Miguel de Unamuno y Jugo (1864–1936) was a Spanish writer and philosopher, well known around the world during his lifetime, who taught at the University of Salamanca. Unamuno was always a controversial figure—a socialist to start before then lapsing into nationalism—in part because he stood in opposition to the monarchy as well as the dictatorships of Miguel Primo de Rivera. As a result, Unamuno was fired from the University of Salamanca in 1920 and exiled from Spain until 1930. During the Spanish Civil War, Unamuno supported the republican government, which had allowed him to return to Spain—but then became a rebel sympathizer.
Much of Unamuno’s writing is influenced by his own personal philosophy, which changed significantly multiple times in his life in response to different religious and political crises—his beliefs captured in such treatises as “The Tragic Sense of Life in Men and Nations” (1913) and essays like “Our Lord Don Quixote” (1905) and “The Agony of Christianity” (1925).
Much of his fiction has allegorical dimensions in relation to morality and Christian thought, such as Abel Sánchez (1917), which uses the story of Cain and Abel for a then-modern exploration of envy. His story “Mechanopolis” (1913) is actually a rarity for him, in that he wrote very little science fiction.

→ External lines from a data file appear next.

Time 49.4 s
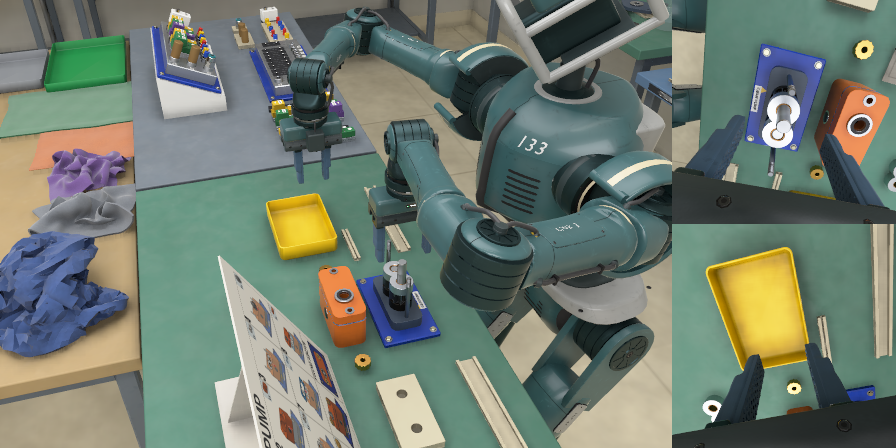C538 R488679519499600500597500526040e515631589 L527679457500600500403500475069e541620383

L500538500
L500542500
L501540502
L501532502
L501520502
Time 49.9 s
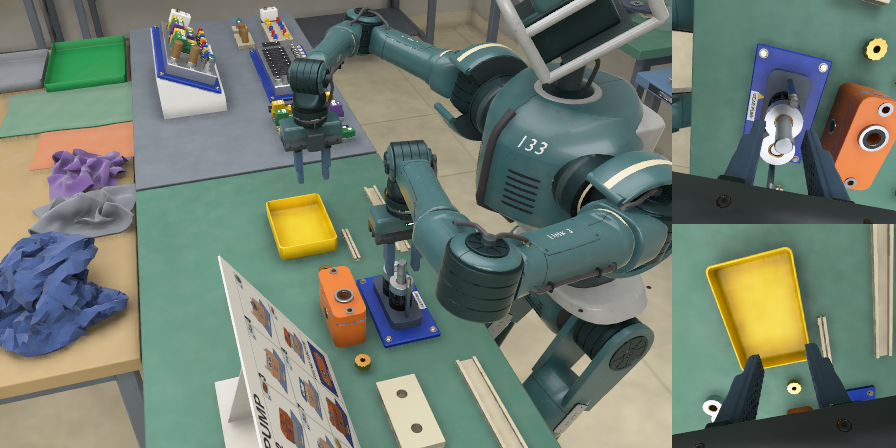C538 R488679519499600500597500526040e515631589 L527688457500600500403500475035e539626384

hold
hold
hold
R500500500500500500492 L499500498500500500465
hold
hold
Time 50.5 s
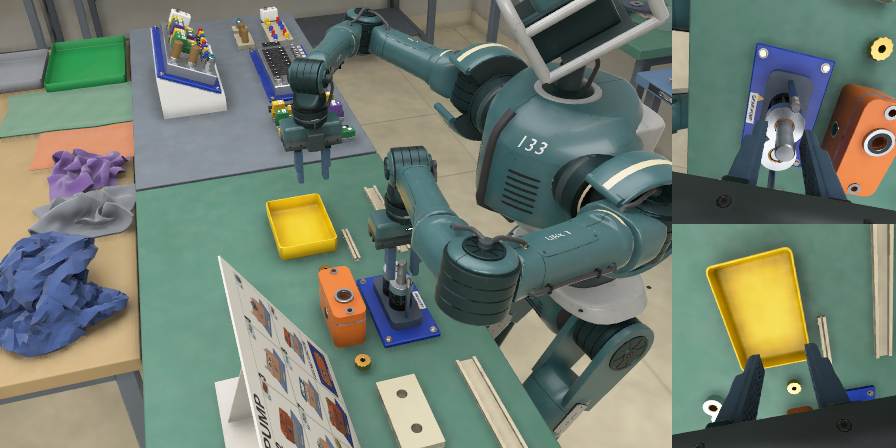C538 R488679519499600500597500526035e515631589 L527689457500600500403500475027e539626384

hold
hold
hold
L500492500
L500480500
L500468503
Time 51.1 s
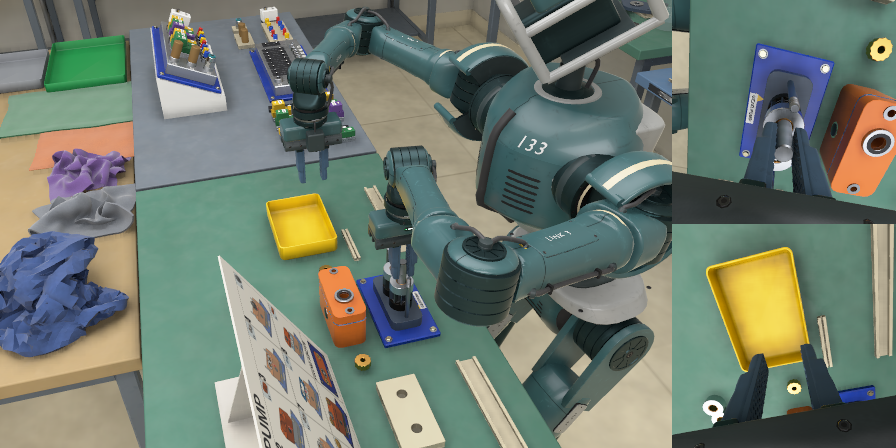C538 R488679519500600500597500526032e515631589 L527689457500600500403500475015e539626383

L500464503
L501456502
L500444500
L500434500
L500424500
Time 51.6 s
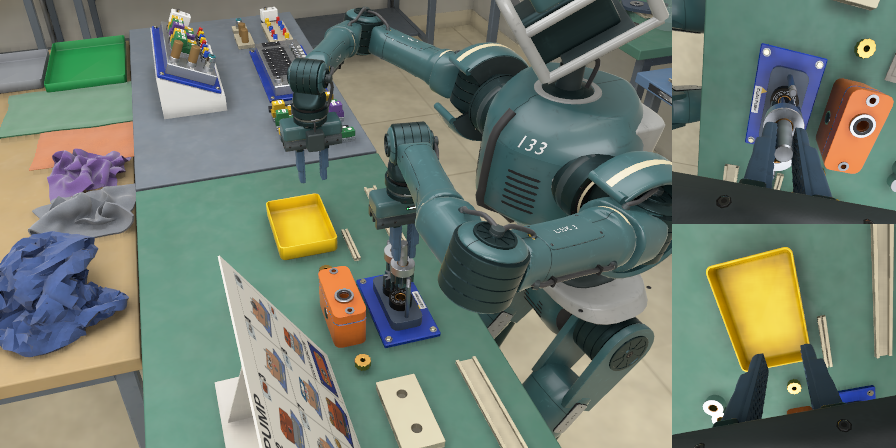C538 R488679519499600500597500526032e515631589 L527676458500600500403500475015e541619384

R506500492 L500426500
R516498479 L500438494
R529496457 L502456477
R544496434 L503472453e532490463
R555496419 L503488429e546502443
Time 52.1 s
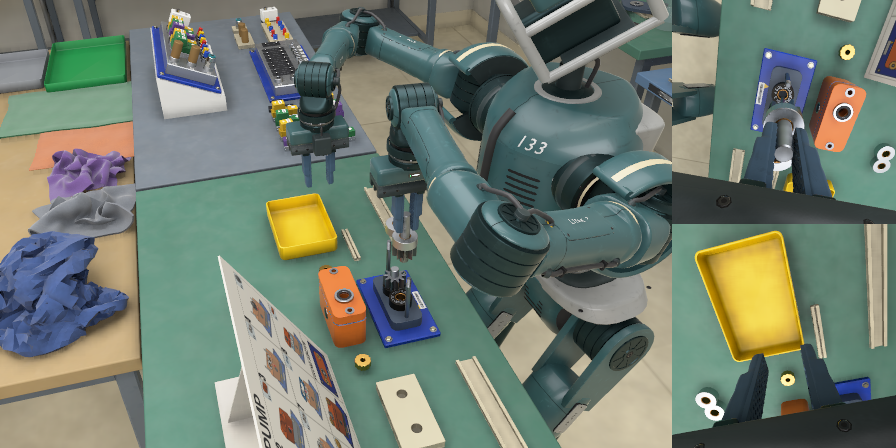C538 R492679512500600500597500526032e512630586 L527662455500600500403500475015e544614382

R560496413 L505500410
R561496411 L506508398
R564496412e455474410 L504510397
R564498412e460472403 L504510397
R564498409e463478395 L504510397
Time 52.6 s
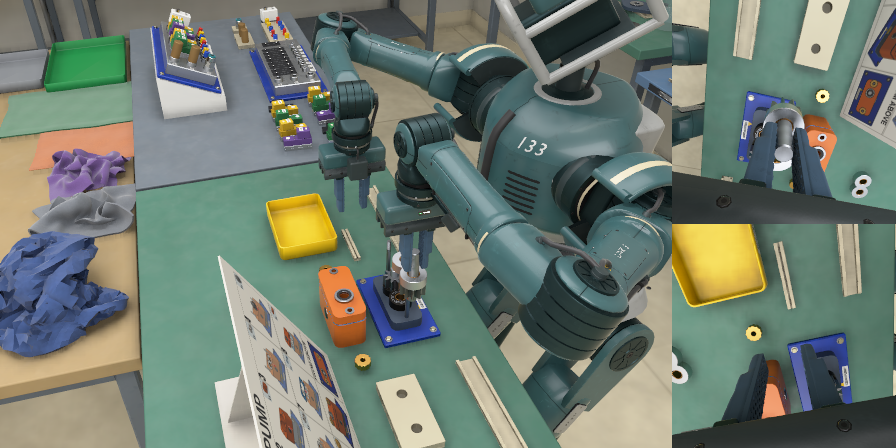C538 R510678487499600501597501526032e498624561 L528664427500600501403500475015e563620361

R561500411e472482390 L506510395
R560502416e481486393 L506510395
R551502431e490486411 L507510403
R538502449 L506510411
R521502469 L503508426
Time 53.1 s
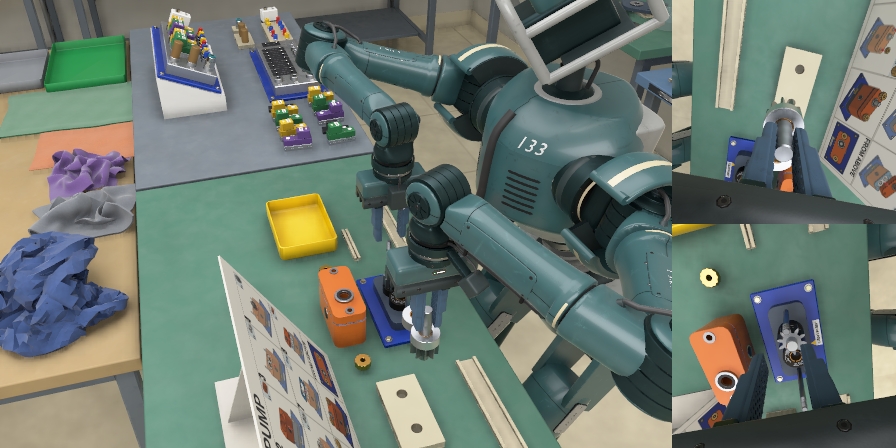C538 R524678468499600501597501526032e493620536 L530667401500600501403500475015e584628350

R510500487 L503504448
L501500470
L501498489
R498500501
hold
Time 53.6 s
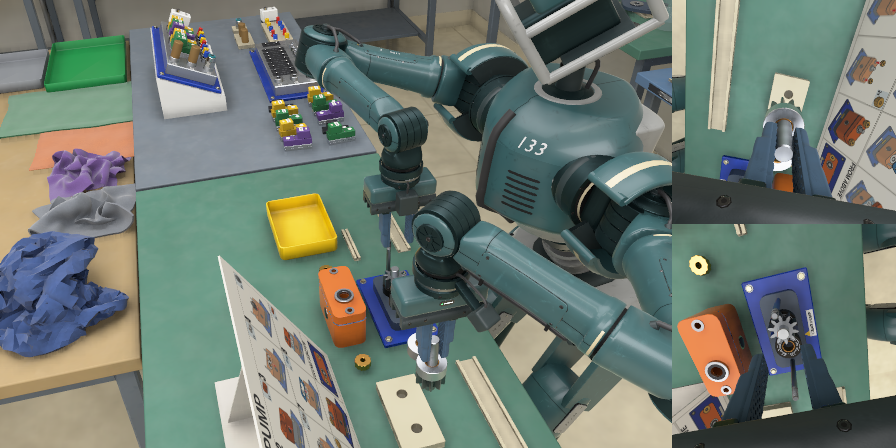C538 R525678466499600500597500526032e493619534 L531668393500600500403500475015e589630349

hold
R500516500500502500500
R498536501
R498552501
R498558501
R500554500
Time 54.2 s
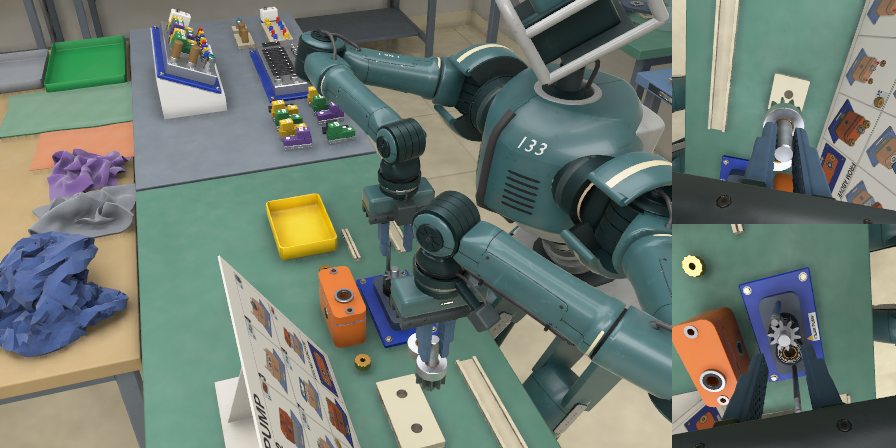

In a prior translation, this story was previously reprinted in Cosmos Latinos: An Anthology of Science Fiction from Latin America and Spain, whose editors included the work because “it illustrates (from the vantage of 1913) the loss of faith in science and the fear of technology characteristic of much science fiction in the twentieth century.” The story serves as an excellent early example of Spanish-language science fiction in the twentieth century.